Rosa Luxemburg dirige la Cause ouvrière jusqu »à sa suppression en juillet 1896 et défend également le programme du SDKP à l »étranger par des essais spéciaux. Dans La Pologne indépendante et la cause des travailleurs, elle écrit : « Le socialisme et le nationalisme sont incompatibles, non seulement en Pologne mais en général. Le nationalisme était un subterfuge de la bourgeoisie : si les travailleurs y adhéraient, ils mettraient en danger leur propre libération, puisque la bourgeoisie serait plus susceptible de s »allier avec les dirigeants respectifs contre leurs propres travailleurs face à une révolution sociale menaçante. Ce faisant, elle a toujours établi un lien entre les expériences polonaises et celles d »autres pays, rendant souvent compte de grèves et de manifestations étrangères, essayant ainsi de promouvoir une conscience de classe internationale. Depuis lors, elle est détestée par ses adversaires politiques à l »intérieur et à l »extérieur de la social-démocratie et fait souvent l »objet d »attaques antisémites. Les membres du groupe des Cent Noirs, par exemple, ont écrit que leur « poison » inculquait aux travailleurs polonais la haine de leur propre patrie ; que cette « éjection juive » accomplissait une « œuvre de destruction diabolique » visant au « meurtre de la Pologne ».

Pour le congrès de 1896 de la Deuxième Internationale à Londres, Rosa Luxemburg défend sa ligne dans des journaux sociaux-démocrates tels que Vorwärts et Neue Zeit. Elle a obtenu un débat à ce sujet et a trouvé Robert Seidel, Jean Jaurès et Alexander Parvus, entre autres, comme partisans. Karl Kautsky, Wilhelm Liebknecht et Victor Adler, en revanche, ont rejeté sa position.
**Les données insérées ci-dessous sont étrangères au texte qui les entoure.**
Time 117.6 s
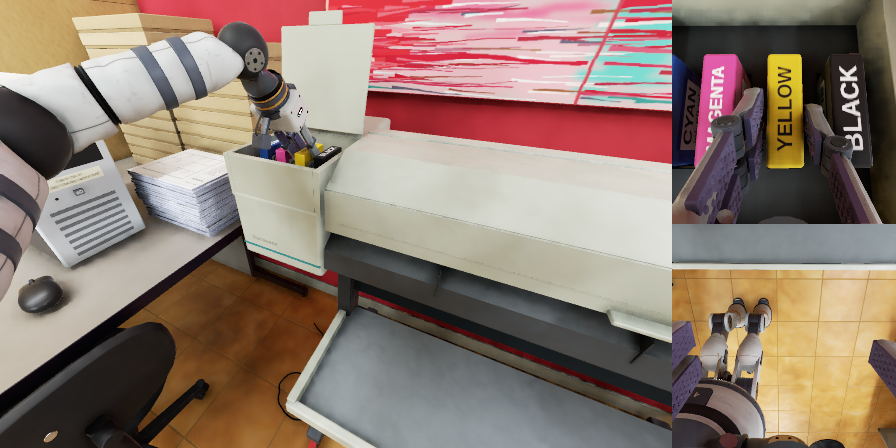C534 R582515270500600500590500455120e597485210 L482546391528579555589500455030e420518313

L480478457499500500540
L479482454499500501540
Adler, un représentant de l »austro-marxisme, l »insulte en la qualifiant d » »oie doctrinaire » et tente de faire circuler une contre-déclaration au sein du SPD. Lors du Congrès, le PPS souhaite que l »indépendance de la Pologne soit établie comme un objectif nécessaire de l »Internationale et soupçonne plusieurs représentants du SDKP d »être des agents secrets tsaristes. Cette fois, cependant, Rosa Luxemburg et le SDKP ont été admis en tant que représentants indépendants de la social-démocratie polonaise. Elle a surpris le congrès avec une contre-résolution selon laquelle l »indépendance nationale ne pouvait être un point possible du programme d »un parti socialiste. La majorité a accepté une version de compromis qui affirmait le droit des peuples à l »autodétermination en général, sans mentionner la Pologne.
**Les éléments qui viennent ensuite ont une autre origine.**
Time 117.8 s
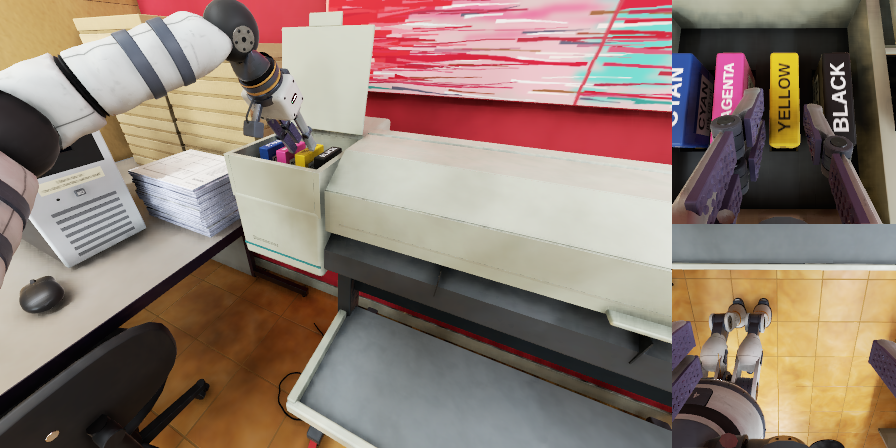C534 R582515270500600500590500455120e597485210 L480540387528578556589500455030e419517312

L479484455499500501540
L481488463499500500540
Après le congrès, Rosa Luxemburg écrit des articles pour le Sächsische Arbeiterzeitung sur les problèmes d »organisation de la social-démocratie allemande et autrichienne et sur les chances de la social-démocratie dans l »Empire ottoman. Elle a plaidé pour la dissolution de cet empire afin de permettre aux Turcs et aux autres nations de développer le capitalisme pour le moment. Marx et Engels avaient eu raison en leur temps de dire que la Russie tsariste était le bastion de la réaction et devait être affaiblie par tous les moyens, mais les conditions avaient changé. Une fois encore, les principaux sociaux-démocrates comme Kautsky, Plekhanov et Adler la contredisent publiquement. Elle a ainsi été connue bien au-delà de la Pologne comme une penseuse socialiste dont les opinions préoccupaient les gens. Elle a poursuivi toute sa vie sa lutte sans compromis contre le nationalisme dans le mouvement ouvrier. Cette position l »isole d »abord presque complètement et lui vaut de nombreux conflits amers, notamment au sein du SPD à partir de 1898 et avec Lénine à partir de 1903.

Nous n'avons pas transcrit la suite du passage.